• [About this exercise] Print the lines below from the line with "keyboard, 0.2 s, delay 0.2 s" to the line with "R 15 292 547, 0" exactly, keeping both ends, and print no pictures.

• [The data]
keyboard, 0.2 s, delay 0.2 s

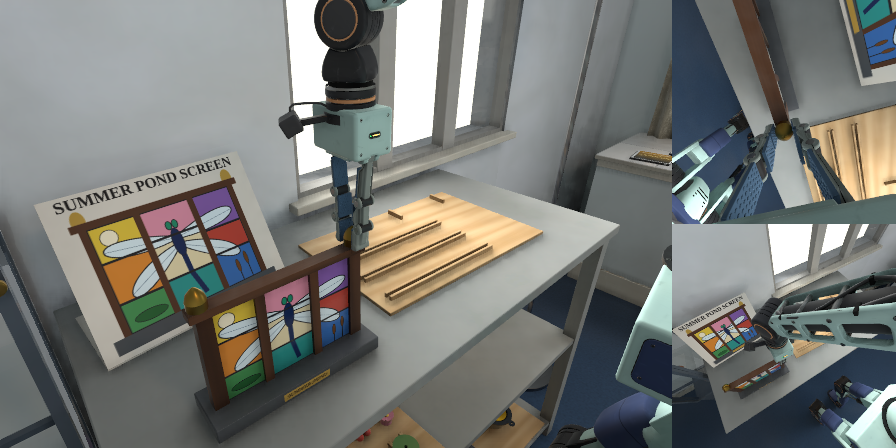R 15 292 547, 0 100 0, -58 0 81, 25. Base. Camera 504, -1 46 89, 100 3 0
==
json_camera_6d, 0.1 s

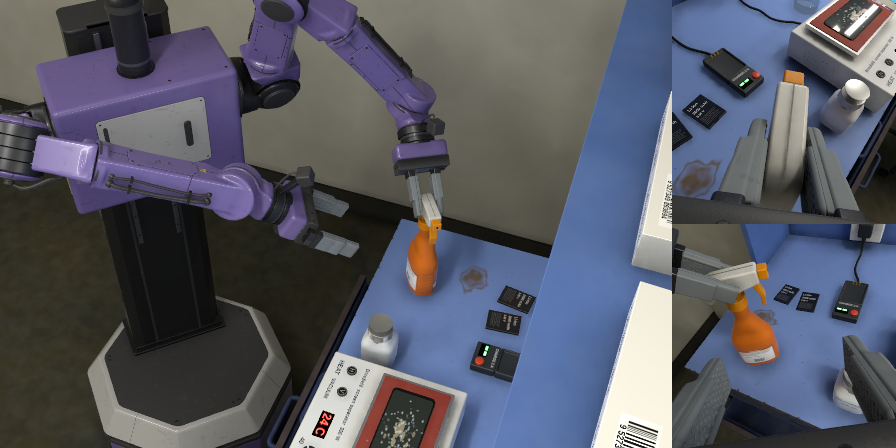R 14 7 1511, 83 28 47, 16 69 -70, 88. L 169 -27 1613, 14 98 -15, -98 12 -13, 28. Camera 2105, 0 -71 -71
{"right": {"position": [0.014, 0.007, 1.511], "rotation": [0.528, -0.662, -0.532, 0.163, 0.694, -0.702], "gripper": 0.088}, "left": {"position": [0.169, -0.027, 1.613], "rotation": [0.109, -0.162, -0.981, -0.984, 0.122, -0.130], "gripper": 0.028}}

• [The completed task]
keyboard, 0.2 s, delay 0.2 s

R 15 292 547, 0 100 0, -58 0 81, 25. Base. Camera 504, -1 46 89, 100 3 0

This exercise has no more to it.